Industrial production was basically unchanged last month, the Federal Reserve reports. Economists were expecting a substantial rise and so today’s update was a negative surprise. Is that a sign of trouble for the economy? No, not really, at least not yet. Industrial production alone isn’t all that valuable as a forward-looking measure of the business cycle, although it does tend to confirm other warning signs when recession risk is rising. By that standard, there’s not much going on here since the annual pace of industrial production is still growing at a healthy clip. If you’re looking for a smoking gun that tells us the economy’s set to tumble, you won’t find it here. Sure, it could be the start of something worrisome, but it might just as easily turn out to be noise, and so the net result at the moment is that today’s data point is more or less a wash.
Even after last month’s flat performance, industrial production rose 3.4% over the past 12 months. As the chart below shows, that’s a fairly high rate relative to the pre-recession economy. It’s down from post-recession rebound rates of 2010, but those elevations weren’t sustainable once the economy moved closer to something approximating normality.
Meanwhile, even though industrial production overall was flat, there was growth in certain sectors, notably: business equipment-related manufacturing, which popped 1.8% last month, building on a strong 1.4% rise in December.
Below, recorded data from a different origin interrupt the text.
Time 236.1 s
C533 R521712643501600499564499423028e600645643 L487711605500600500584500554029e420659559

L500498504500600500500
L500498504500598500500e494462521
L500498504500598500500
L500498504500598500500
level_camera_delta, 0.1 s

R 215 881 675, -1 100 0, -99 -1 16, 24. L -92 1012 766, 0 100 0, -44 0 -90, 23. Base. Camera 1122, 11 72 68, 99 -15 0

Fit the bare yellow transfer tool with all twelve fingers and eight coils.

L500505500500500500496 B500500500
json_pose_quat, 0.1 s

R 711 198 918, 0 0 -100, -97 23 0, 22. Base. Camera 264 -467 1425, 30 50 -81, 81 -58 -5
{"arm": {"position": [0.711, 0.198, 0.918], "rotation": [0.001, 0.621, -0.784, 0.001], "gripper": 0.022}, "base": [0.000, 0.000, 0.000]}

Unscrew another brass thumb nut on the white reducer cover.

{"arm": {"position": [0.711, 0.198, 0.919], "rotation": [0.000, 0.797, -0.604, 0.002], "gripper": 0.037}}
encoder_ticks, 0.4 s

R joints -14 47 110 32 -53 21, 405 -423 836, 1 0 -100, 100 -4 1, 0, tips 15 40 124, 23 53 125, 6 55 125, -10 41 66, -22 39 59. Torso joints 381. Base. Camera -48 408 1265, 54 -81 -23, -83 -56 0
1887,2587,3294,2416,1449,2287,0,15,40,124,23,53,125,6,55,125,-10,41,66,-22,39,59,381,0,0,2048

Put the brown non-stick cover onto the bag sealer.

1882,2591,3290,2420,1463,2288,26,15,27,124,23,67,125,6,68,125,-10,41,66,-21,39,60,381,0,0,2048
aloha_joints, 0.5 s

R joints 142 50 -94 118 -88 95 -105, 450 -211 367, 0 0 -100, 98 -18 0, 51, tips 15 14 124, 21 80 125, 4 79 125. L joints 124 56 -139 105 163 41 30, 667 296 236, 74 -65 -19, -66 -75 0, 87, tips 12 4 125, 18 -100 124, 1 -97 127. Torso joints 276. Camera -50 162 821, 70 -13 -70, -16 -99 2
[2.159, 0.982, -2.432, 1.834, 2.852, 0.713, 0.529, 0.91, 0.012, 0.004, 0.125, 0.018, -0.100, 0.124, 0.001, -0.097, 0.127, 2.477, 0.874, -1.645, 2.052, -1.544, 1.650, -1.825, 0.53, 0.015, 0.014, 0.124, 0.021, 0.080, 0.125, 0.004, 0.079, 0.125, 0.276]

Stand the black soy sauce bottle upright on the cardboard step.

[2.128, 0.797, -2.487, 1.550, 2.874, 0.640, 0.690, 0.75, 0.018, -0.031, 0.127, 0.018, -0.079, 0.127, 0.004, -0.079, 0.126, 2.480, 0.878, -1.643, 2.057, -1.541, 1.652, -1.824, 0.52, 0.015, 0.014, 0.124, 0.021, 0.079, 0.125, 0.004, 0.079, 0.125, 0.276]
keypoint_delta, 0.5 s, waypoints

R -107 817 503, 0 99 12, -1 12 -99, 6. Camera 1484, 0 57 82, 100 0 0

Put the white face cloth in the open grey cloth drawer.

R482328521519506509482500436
This was offset in construction and materials sectors, and a slight dip in consumer-related production. Then again, one month doesn’t mean much—rather, it’s the trend that’s crucial, and as the chart above reminds there’s nothing particularly problematic in the numbers on that score. Growth, in short, is still the path of least resistance.
As David Sloan of IFR Economics explains via Reuters:
January industrial production with an unchanged headline fell well short of expectations for a 0.7% increase, but the disappointing headline conceals positive details in the breakdown. Manufacturing saw a healthy 0.7% increase, though over half of this came from autos, with the overall number restrained by weakness in utilities (-2.5%, a second straight steep fall due to a mild winter) and a less easy to explain 1.8% fall in mining. What are however most notable are unusually sharp upward back month revisions. December is now seen as up 1.0% rather than 0.4% with December manufacturing output up 1.5% rather than 0.9%. With November also revised up December’s net revisions total +0.8% for overall industrial production and +0.7% for manufacturing. Despite the weaker than expected headline, this report is showing a significant recent acceleration in manufacturing output.